Проблема была не только в рифме, но и в том, что использованные цитаты были во многом схожи.

«Это действительно нечто… Писать ответы на каждое из них было бы утомительно. Если бы это был 21 век, там была бы функция автозаполнения…»

«Ах!»

Охваченный внезапной идеей, Хян начал разделять прочитанные им петиции на несколько групп.

— Что ты делаешь, наследный принц?

Наблюдая за действиями Хяна, любопытство Седжона взяло верх, и он спросил.

На вопрос Седжона Хян продолжил сортировку петиций и ответил.

«Я заметил, что многие петиции посвящены схожим темам, поэтому группирую их вместе».

— И что ты будешь делать после этого?

«После сортировки по типу я составляю черновик ответов и распечатываю их».

«Хм?»

Услышав ответ Хяна, Седжон сел рядом с ним. Сидя рядом с Хяном, Седжон внимательно изучил петиции, разбитые по категориям.

Тщательно просмотрев отсортированные петиции, Седжон кивнул в знак согласия.

«Действительно. Хотя петиций много, цель у них одна, поэтому нет необходимости отвечать на каждую в отдельности».

Кивнув головой и дав положительную оценку, Седжон тихо вздохнул.

«Эх… Тогда вопрос становится искренним. Можно было бы сказать, что мы неискренне ответили на петиции народа».

— Если уж говорить об искренности, то проявляли ли они когда-нибудь ее к Вашему Величеству? После сдачи экзаменов они должны служить в правительстве. Однако они использовали свою учебу как оправдание, просто наслаждаясь преимуществами, не внося никакого вклада. Вряд ли это искренне, не так ли?

«Это правда.»

В конце концов, большинство из тех, кто подал петиции, получили ответы в печатном виде.

«Какая наглость!»

«Даже если он король, такое пренебрежение к нам неправильно!»

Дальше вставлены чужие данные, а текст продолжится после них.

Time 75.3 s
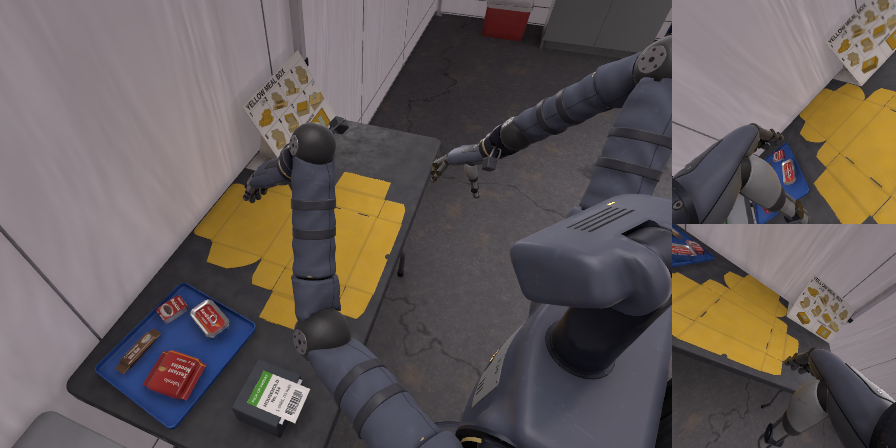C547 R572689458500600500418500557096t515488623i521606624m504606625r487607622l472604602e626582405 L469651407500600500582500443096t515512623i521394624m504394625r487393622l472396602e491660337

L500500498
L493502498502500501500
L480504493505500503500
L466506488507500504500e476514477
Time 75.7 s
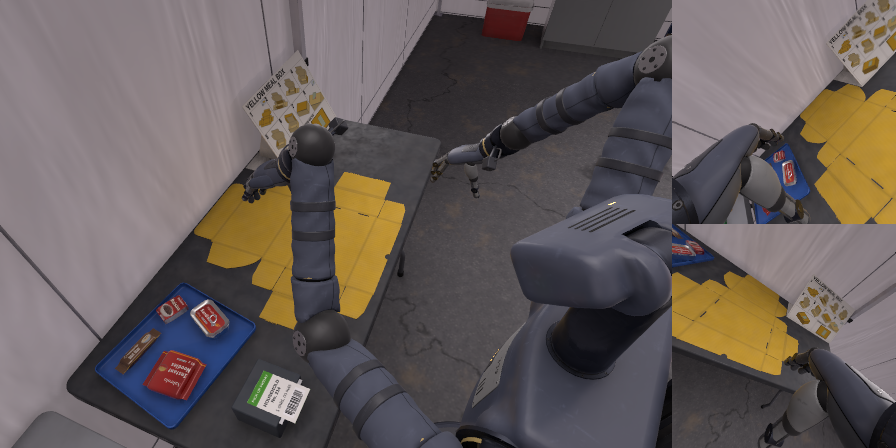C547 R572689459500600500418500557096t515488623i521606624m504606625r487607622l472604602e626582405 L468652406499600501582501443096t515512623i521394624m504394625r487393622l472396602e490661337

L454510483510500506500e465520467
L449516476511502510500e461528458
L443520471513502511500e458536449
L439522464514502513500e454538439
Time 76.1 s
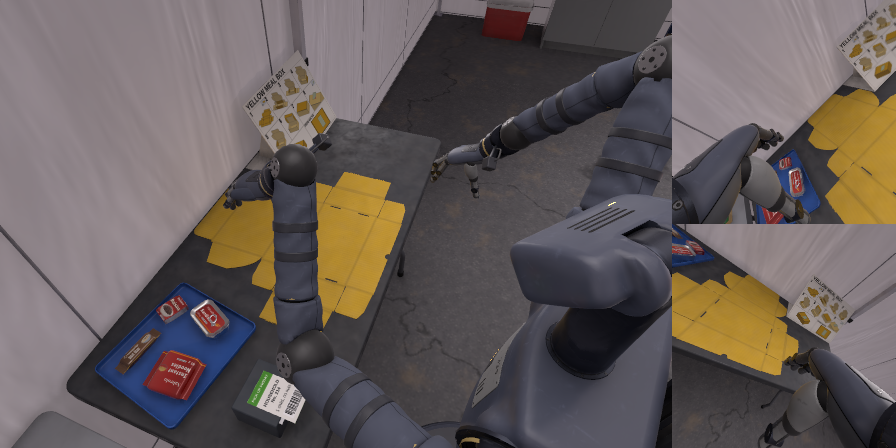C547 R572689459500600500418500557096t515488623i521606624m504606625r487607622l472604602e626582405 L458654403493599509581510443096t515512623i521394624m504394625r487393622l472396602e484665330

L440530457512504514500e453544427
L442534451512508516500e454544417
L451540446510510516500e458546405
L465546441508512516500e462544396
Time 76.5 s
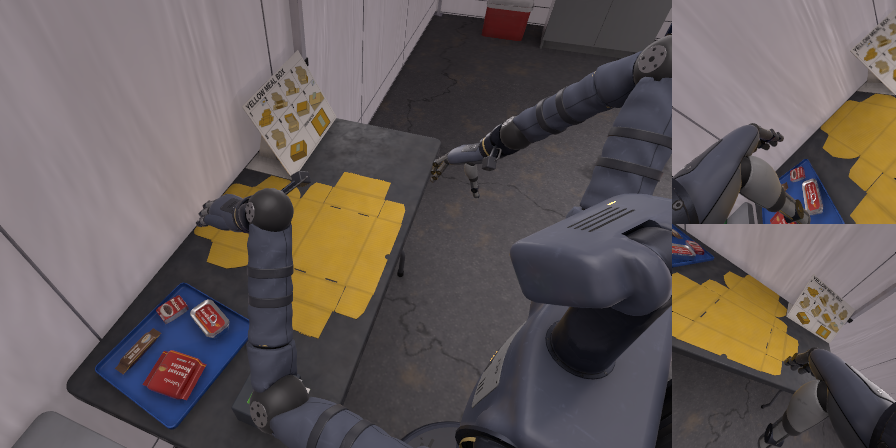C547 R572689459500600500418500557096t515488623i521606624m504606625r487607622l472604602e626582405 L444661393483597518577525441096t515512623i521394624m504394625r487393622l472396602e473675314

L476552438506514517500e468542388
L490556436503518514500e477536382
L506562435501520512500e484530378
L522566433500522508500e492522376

Многие были возмущены, но те, кто изучал содержание ответов, торжествовали.

«Несмотря на то, что оно напечатано, содержание ясное и убедительное!»

«Нас переспорили по принципиальным соображениям!»

Между тем, там также присутствовало очень небольшое количество ученых, получивших рукописные ответы от самого Седжона. Вскоре после этого эти несколько ученых получили королевское повеление прибыть во дворец Кёнбоккун.